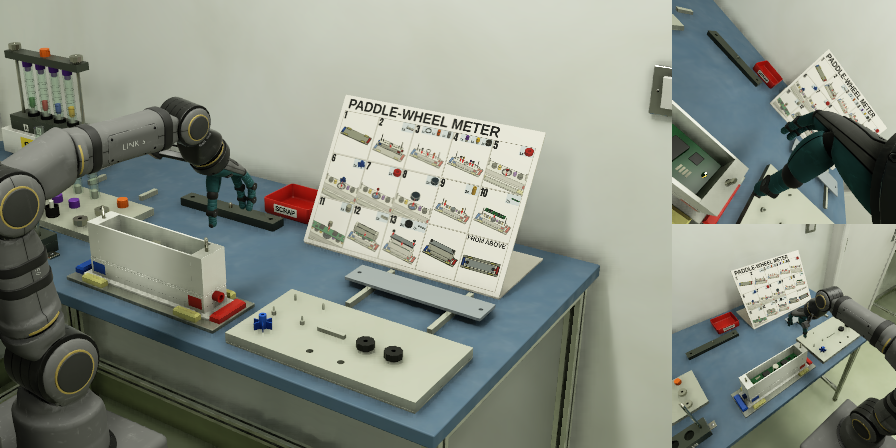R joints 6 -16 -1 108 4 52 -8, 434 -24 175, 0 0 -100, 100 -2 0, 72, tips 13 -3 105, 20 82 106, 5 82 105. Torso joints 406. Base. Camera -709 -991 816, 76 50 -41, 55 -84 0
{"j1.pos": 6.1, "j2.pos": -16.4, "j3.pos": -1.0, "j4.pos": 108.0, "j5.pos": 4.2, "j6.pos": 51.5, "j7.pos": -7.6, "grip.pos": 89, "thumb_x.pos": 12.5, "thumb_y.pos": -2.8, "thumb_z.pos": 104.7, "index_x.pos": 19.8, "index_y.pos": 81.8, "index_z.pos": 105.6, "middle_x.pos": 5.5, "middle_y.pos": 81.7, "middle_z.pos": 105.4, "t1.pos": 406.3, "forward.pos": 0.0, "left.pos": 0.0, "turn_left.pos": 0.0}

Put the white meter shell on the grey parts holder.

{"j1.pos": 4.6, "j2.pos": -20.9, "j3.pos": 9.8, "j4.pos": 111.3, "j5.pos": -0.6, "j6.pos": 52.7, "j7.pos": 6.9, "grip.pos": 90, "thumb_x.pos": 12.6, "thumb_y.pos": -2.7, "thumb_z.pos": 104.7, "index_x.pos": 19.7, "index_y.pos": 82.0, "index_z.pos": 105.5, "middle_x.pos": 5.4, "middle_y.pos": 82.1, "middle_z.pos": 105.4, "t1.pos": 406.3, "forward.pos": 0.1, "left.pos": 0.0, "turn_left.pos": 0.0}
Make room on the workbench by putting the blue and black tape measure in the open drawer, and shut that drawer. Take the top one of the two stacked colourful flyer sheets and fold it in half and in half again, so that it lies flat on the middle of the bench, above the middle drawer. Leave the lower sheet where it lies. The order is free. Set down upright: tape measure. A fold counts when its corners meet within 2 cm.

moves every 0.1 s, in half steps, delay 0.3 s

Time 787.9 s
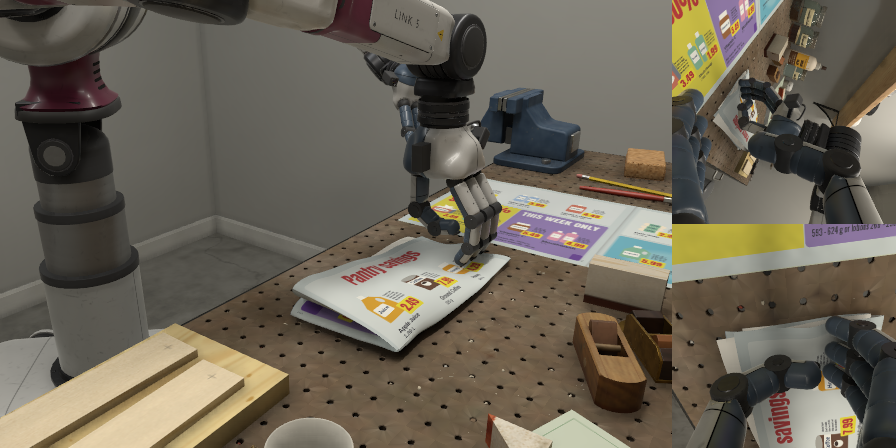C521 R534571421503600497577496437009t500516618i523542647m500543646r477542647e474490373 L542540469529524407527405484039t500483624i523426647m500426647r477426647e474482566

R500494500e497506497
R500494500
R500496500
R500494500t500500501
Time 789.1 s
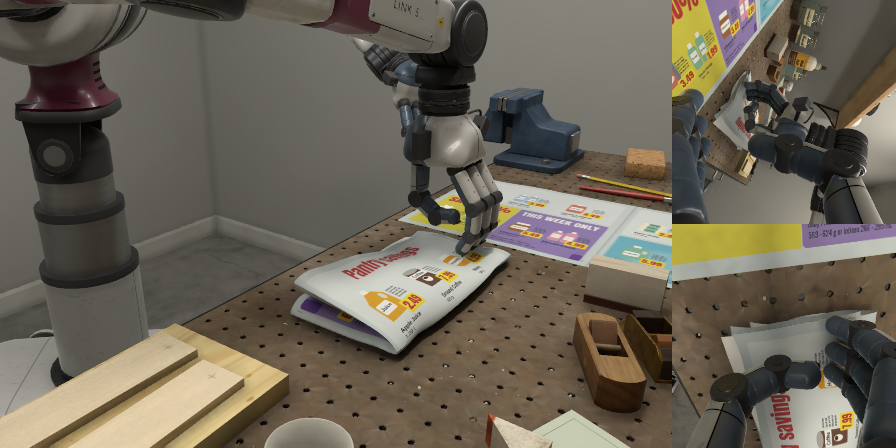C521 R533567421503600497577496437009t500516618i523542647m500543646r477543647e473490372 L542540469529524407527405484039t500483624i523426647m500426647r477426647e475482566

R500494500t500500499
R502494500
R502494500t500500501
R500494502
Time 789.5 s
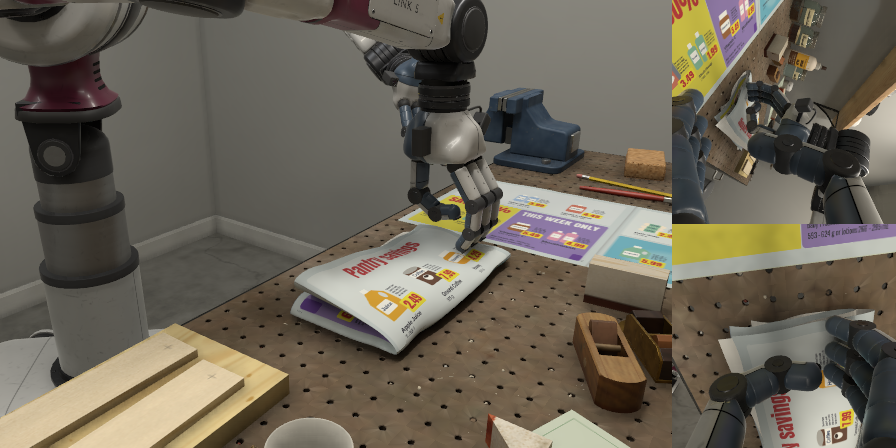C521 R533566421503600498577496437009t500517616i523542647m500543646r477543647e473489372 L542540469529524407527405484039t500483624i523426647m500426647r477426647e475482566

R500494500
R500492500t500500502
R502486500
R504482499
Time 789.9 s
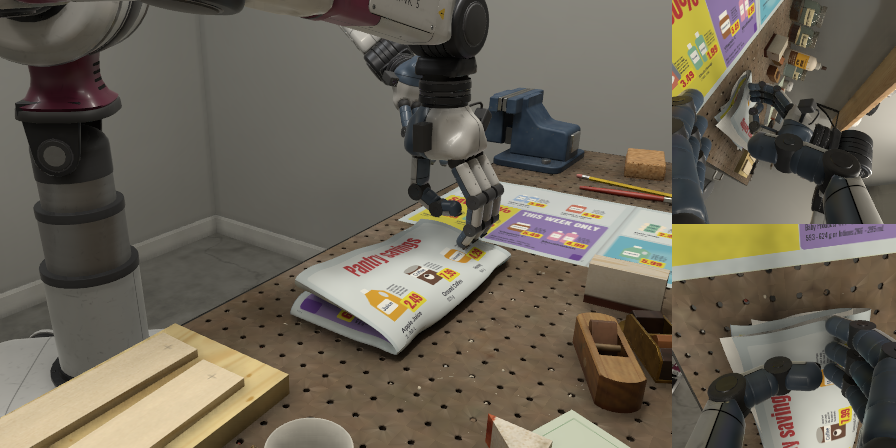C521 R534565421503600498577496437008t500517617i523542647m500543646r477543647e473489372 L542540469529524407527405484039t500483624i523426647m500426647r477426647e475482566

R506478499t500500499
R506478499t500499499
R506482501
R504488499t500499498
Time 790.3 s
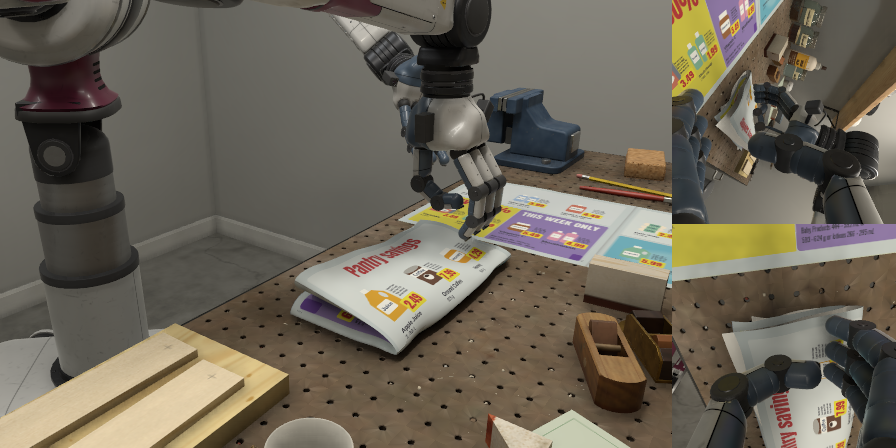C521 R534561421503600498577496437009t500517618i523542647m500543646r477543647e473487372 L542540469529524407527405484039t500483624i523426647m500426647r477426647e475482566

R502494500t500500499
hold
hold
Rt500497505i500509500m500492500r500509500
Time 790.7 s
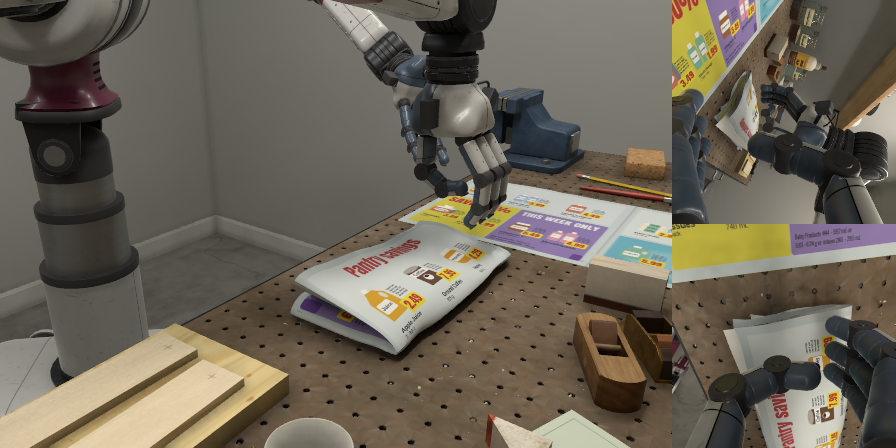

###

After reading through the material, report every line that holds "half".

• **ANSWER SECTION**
Make room on the workbench by putting the blue and black tape measure in the open drawer, and shut that drawer. Take the top one of the two stacked colourful flyer sheets and fold it in half and in half again, so that it lies flat on the middle of the bench, above the middle drawer. Leave the lower sheet where it lies. The order is free. Set down upright: tape measure. A fold counts when its corners meet within 2 cm.
moves every 0.1 s, in half steps, delay 0.3 s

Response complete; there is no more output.